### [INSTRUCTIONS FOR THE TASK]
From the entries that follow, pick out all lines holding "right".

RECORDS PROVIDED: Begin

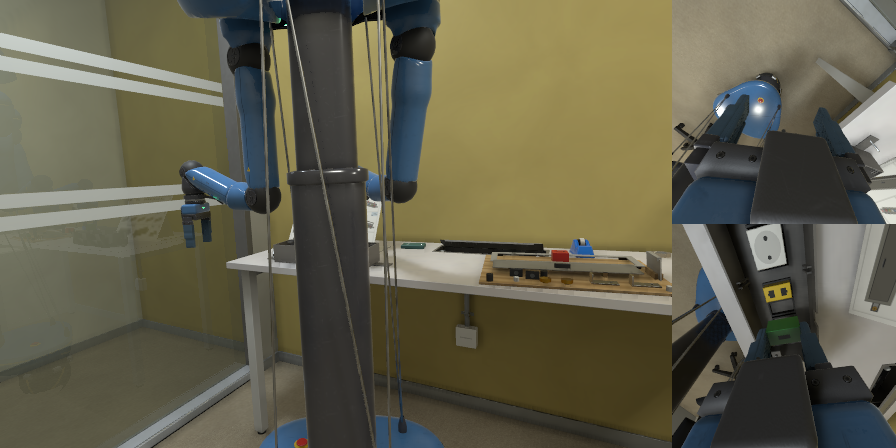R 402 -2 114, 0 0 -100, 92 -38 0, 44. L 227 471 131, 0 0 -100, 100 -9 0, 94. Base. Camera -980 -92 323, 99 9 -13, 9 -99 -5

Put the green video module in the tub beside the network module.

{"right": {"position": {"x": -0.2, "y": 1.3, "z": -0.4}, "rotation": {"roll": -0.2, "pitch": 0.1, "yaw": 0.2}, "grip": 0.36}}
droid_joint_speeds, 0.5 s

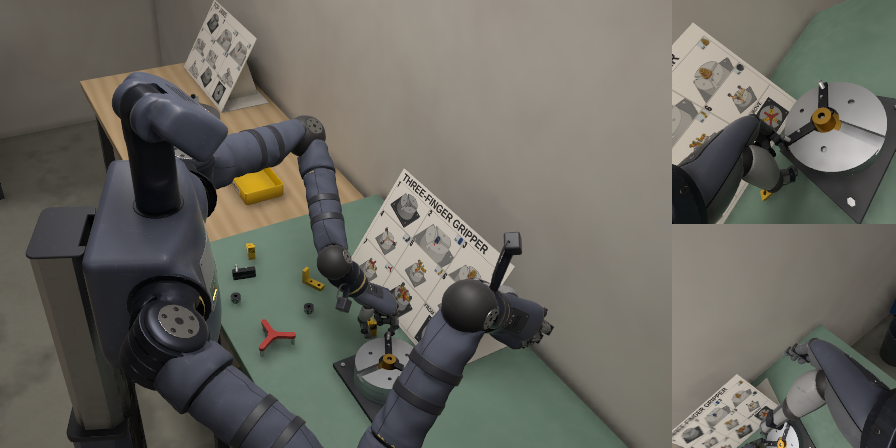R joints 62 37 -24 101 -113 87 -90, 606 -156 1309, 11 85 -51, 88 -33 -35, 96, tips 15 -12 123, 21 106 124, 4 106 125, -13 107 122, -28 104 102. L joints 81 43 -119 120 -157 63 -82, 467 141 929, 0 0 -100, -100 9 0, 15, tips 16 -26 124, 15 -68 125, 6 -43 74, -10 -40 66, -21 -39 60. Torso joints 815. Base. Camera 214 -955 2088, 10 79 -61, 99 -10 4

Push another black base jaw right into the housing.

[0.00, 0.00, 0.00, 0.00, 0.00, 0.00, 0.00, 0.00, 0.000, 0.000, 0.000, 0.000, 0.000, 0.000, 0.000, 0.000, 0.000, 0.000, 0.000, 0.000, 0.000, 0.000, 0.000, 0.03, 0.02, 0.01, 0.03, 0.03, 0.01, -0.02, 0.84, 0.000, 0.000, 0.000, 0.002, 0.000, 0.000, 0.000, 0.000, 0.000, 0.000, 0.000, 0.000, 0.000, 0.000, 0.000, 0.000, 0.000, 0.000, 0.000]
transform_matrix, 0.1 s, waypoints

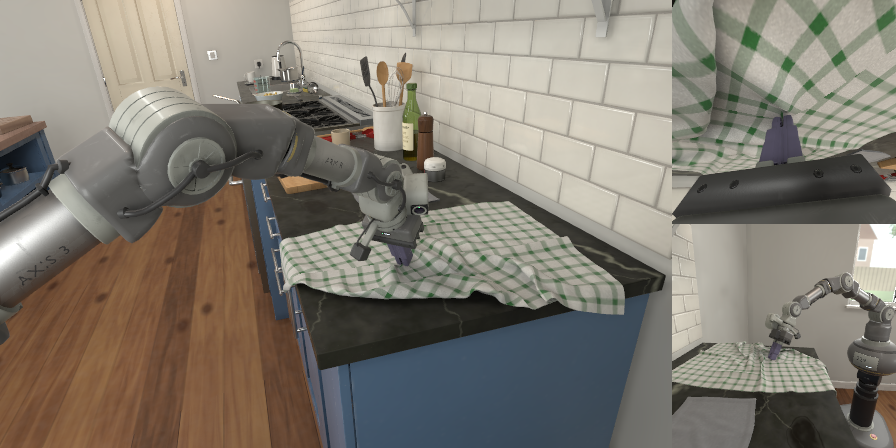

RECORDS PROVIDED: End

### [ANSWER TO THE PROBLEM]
{"right": {"position": {"x": -0.2, "y": 1.3, "z": -0.4}, "rotation": {"roll": -0.2, "pitch": 0.1, "yaw": 0.2}, "grip": 0.36}}
Push another black base jaw right into the housing.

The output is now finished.